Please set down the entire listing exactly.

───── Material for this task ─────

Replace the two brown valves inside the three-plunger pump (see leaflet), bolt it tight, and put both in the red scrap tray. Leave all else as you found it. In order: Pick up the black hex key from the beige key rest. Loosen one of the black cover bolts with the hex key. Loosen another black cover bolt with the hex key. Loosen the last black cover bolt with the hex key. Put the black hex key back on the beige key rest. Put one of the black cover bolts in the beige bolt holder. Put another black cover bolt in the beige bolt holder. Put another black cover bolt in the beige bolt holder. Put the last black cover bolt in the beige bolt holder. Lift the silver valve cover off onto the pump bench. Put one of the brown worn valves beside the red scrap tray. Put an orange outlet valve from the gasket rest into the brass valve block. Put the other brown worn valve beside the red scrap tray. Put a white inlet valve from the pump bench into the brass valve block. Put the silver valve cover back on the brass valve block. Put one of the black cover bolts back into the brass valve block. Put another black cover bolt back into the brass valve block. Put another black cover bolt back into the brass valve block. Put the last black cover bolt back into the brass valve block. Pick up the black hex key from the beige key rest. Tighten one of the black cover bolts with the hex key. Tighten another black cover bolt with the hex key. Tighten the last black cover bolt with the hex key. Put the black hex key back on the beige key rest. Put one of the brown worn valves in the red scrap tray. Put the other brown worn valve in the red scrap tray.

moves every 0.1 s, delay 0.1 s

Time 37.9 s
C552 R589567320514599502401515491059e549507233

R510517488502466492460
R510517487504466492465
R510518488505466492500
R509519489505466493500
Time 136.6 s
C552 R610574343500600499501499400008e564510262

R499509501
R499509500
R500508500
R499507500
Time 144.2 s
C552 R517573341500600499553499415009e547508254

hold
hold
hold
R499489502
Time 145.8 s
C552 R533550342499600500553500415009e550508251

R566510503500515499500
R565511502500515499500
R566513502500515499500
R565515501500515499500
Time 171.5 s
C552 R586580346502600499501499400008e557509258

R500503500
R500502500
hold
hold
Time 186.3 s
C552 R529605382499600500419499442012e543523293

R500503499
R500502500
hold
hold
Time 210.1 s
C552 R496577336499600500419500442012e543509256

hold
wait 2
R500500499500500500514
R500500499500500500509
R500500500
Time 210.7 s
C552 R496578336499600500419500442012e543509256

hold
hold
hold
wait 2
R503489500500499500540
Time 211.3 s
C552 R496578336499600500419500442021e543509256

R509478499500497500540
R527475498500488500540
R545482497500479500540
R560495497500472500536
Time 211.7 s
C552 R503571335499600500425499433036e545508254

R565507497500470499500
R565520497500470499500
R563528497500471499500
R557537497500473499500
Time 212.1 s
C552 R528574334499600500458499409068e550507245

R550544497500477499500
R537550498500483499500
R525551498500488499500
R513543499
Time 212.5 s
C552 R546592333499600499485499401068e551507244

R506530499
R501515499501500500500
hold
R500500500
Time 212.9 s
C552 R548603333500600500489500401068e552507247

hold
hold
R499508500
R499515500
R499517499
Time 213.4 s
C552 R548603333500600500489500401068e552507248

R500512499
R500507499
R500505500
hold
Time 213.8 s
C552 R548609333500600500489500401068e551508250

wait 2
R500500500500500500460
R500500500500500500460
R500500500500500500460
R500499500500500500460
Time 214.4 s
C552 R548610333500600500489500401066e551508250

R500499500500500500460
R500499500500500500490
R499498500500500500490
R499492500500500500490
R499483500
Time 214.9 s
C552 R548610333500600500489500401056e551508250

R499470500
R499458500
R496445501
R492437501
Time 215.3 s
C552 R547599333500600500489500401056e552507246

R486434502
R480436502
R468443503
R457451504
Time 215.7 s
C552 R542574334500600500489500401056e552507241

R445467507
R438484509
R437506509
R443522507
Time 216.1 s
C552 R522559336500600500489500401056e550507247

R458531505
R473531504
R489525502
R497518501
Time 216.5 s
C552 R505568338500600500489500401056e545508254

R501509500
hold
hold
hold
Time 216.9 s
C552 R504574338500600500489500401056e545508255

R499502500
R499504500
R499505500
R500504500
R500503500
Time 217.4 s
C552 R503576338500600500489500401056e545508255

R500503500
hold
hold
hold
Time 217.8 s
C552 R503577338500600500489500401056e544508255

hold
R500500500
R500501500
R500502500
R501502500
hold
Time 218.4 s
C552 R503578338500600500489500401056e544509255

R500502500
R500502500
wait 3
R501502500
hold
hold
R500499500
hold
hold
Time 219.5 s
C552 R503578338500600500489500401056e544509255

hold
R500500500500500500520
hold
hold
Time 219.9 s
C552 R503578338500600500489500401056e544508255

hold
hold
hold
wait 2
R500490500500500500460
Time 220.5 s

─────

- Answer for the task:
Replace the two brown valves inside the three-plunger pump (see leaflet), bolt it tight, and put both in the red scrap tray. Leave all else as you found it. In order: Pick up the black hex key from the beige key rest. Loosen one of the black cover bolts with the hex key. Loosen another black cover bolt with the hex key. Loosen the last black cover bolt with the hex key. Put the black hex key back on the beige key rest. Put one of the black cover bolts in the beige bolt holder. Put another black cover bolt in the beige bolt holder. Put another black cover bolt in the beige bolt holder. Put the last black cover bolt in the beige bolt holder. Lift the silver valve cover off onto the pump bench. Put one of the brown worn valves beside the red scrap tray. Put an orange outlet valve from the gasket rest into the brass valve block. Put the other brown worn valve beside the red scrap tray. Put a white inlet valve from the pump bench into the brass valve block. Put the silver valve cover back on the brass valve block. Put one of the black cover bolts back into the brass valve block. Put another black cover bolt back into the brass valve block. Put another black cover bolt back into the brass valve block. Put the last black cover bolt back into the brass valve block. Pick up the black hex key from the beige key rest. Tighten one of the black cover bolts with the hex key. Tighten another black cover bolt with the hex key. Tighten the last black cover bolt with the hex key. Put the black hex key back on the beige key rest. Put one of the brown worn valves in the red scrap tray. Put the other brown worn valve in the red scrap tray.

moves every 0.1 s, delay 0.1 s

Time 37.9 s
C552 R589567320514599502401515491059e549507233

R510517488502466492460
R510517487504466492465
R510518488505466492500
R509519489505466493500
Time 136.6 s
C552 R610574343500600499501499400008e564510262

R499509501
R499509500
R500508500
R499507500
Time 144.2 s
C552 R517573341500600499553499415009e547508254

hold
hold
hold
R499489502
Time 145.8 s
C552 R533550342499600500553500415009e550508251

R566510503500515499500
R565511502500515499500
R566513502500515499500
R565515501500515499500
Time 171.5 s
C552 R586580346502600499501499400008e557509258

R500503500
R500502500
hold
hold
Time 186.3 s
C552 R529605382499600500419499442012e543523293

R500503499
R500502500
hold
hold
Time 210.1 s
C552 R496577336499600500419500442012e543509256

hold
wait 2
R500500499500500500514
R500500499500500500509
R500500500
Time 210.7 s
C552 R496578336499600500419500442012e543509256

hold
hold
hold
wait 2
R503489500500499500540
Time 211.3 s
C552 R496578336499600500419500442021e543509256

R509478499500497500540
R527475498500488500540
R545482497500479500540
R560495497500472500536
Time 211.7 s
C552 R503571335499600500425499433036e545508254

R565507497500470499500
R565520497500470499500
R563528497500471499500
R557537497500473499500
Time 212.1 s
C552 R528574334499600500458499409068e550507245

R550544497500477499500
R537550498500483499500
R525551498500488499500
R513543499
Time 212.5 s
C552 R546592333499600499485499401068e551507244

R506530499
R501515499501500500500
hold
R500500500
Time 212.9 s
C552 R548603333500600500489500401068e552507247

hold
hold
R499508500
R499515500
R499517499
Time 213.4 s
C552 R548603333500600500489500401068e552507248

R500512499
R500507499
R500505500
hold
Time 213.8 s
C552 R548609333500600500489500401068e551508250

wait 2
R500500500500500500460
R500500500500500500460
R500500500500500500460
R500499500500500500460
Time 214.4 s
C552 R548610333500600500489500401066e551508250

R500499500500500500460
R500499500500500500490
R499498500500500500490
R499492500500500500490
R499483500
Time 214.9 s
C552 R548610333500600500489500401056e551508250

R499470500
R499458500
R496445501
R492437501
Time 215.3 s
C552 R547599333500600500489500401056e552507246

R486434502
R480436502
R468443503
R457451504
Time 215.7 s
C552 R542574334500600500489500401056e552507241

R445467507
R438484509
R437506509
R443522507
Time 216.1 s
C552 R522559336500600500489500401056e550507247

R458531505
R473531504
R489525502
R497518501
Time 216.5 s
C552 R505568338500600500489500401056e545508254

R501509500
hold
hold
hold
Time 216.9 s
C552 R504574338500600500489500401056e545508255

R499502500
R499504500
R499505500
R500504500
R500503500
Time 217.4 s
C552 R503576338500600500489500401056e545508255

R500503500
hold
hold
hold
Time 217.8 s
C552 R503577338500600500489500401056e544508255

hold
R500500500
R500501500
R500502500
R501502500
hold
Time 218.4 s
C552 R503578338500600500489500401056e544509255

R500502500
R500502500
wait 3
R501502500
hold
hold
R500499500
hold
hold
Time 219.5 s
C552 R503578338500600500489500401056e544509255

hold
R500500500500500500520
hold
hold
Time 219.9 s
C552 R503578338500600500489500401056e544508255

hold
hold
hold
wait 2
R500490500500500500460
Time 220.5 s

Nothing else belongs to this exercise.